Fico navigava sereno nel Golfo. A proteggerlo c’era la sua scorta
Roberto FIco (Ansa)
Ha il gozzo ormeggiato alla banchina gestita dall’Aeronautica e in mare è seguito da vistose imbarcazioni delle Forze dell’ordine.

Roberto Fico e la sua barca, anzi barchetta, anzi gozzo, anzi gozzetto: da settimane la politica campana e nazionale si sta dedicando alla imbarcazione dell’ex presidente della Camera, candidato alla guida della Regione Campania per il centrosinistra allargato. La Verità è in grado di raccontare per filo e per segno questa storia, correggendo una serie di imprecisioni che sono state riportate, e aggiungendo particolari gustosi che i diportisti napoletani conoscono benissimo.

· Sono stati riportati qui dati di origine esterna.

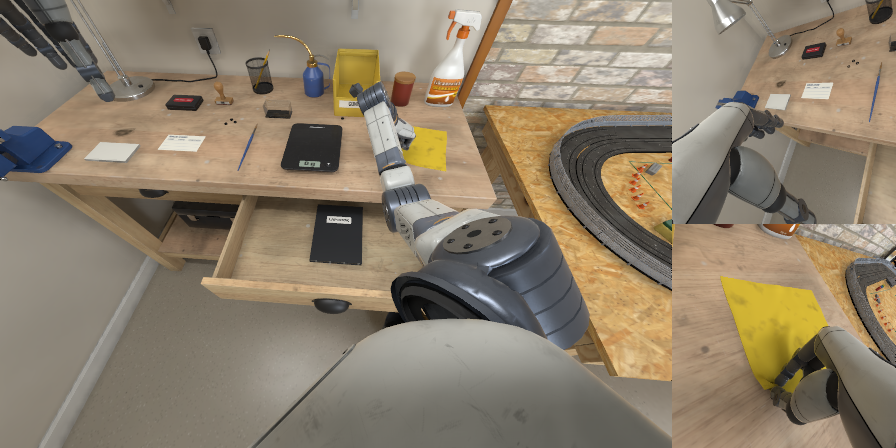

E’ bene ribadire sin da ora che nulla di quello che raccontiamo è illegale o illegittimo: si tratta solo di mettere in luce che i proclami dei sedicenti «anticasta» spesso non corrispondono ai comportamenti individuali. Punto primo: la barca che veniva ormeggiata presso l’area della banchina di Nisida gestita dall’Aeronautica militare, a quanto ci risulta, non sarebbe il «Paprika», il cabinato la cui foto ha fatto il giro dei media italiani con Fico a bordo, bensì un gozzo in legno scoperto, di colore blu, senza cabine e con un albero al centro. Non sappiamo se Fico abbia successivamente acquistato un’altra barca più grande, ma non è questo il tema.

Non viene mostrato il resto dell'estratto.